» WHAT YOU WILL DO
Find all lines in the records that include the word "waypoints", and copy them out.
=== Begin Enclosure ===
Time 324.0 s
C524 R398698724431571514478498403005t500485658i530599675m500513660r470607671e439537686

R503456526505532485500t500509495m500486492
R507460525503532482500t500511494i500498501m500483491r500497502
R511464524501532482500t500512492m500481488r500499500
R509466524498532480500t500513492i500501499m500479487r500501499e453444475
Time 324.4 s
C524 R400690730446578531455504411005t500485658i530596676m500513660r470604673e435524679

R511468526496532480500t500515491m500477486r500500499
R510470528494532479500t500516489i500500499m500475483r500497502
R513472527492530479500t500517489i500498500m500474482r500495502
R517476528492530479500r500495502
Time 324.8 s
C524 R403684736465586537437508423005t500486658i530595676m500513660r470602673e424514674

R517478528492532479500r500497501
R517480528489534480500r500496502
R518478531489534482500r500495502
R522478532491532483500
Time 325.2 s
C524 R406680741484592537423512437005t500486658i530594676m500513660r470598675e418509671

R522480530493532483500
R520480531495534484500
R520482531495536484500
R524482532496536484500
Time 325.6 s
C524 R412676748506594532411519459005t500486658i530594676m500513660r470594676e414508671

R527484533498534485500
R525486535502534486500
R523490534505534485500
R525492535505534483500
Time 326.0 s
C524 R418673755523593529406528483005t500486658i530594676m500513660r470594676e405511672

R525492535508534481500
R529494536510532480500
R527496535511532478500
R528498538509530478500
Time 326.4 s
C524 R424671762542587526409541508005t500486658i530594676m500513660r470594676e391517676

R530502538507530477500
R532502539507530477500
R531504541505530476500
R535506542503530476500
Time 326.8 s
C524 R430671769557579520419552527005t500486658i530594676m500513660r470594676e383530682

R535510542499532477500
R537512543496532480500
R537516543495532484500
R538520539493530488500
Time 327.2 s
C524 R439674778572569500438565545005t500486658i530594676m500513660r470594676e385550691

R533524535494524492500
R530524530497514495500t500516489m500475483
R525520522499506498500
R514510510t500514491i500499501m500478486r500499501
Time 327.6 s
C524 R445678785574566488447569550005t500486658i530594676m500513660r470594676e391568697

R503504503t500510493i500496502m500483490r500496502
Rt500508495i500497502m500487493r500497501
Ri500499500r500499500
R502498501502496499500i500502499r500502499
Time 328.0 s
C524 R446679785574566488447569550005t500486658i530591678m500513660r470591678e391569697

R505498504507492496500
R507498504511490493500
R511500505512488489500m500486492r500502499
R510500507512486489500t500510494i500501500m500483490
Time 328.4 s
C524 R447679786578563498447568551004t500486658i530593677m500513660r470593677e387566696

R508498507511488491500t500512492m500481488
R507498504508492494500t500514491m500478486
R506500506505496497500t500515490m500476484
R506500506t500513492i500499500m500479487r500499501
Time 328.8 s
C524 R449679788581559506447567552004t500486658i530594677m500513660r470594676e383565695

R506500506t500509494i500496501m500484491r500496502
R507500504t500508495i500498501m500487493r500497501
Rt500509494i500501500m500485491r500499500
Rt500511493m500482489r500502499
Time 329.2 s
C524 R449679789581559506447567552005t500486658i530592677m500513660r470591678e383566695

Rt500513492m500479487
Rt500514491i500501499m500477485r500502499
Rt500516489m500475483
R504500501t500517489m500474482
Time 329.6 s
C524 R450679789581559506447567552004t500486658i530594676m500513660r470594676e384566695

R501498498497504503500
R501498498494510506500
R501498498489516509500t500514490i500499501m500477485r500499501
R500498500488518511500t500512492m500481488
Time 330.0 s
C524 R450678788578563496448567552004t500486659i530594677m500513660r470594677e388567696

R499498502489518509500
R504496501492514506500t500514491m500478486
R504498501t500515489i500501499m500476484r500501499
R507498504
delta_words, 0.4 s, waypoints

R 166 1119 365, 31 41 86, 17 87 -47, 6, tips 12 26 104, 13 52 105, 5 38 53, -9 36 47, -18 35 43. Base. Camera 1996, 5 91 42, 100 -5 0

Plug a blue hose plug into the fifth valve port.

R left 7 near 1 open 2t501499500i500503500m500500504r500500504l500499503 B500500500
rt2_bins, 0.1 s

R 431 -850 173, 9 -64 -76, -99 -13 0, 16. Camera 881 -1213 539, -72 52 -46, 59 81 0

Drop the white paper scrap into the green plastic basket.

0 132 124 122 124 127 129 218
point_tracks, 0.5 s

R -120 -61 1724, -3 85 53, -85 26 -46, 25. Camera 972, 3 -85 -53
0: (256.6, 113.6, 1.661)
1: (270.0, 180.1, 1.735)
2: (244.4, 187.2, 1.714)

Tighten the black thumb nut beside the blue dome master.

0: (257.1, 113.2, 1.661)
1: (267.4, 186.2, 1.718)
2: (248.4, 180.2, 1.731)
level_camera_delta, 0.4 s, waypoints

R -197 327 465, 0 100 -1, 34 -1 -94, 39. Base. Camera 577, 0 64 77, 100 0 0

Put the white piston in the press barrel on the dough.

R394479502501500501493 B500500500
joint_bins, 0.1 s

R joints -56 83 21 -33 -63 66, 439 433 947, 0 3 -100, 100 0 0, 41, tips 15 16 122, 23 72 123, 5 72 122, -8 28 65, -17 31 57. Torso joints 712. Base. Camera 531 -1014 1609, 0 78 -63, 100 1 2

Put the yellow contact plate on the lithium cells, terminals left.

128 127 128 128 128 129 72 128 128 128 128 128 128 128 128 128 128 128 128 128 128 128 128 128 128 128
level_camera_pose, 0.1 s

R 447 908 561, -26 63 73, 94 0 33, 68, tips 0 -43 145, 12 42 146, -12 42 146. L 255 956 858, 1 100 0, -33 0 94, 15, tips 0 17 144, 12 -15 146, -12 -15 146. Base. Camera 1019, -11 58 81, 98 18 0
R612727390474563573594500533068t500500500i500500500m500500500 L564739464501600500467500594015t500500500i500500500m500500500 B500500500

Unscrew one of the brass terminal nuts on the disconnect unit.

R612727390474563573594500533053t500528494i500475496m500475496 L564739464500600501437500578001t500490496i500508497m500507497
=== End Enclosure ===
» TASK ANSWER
delta_words, 0.4 s, waypoints
level_camera_delta, 0.4 s, waypoints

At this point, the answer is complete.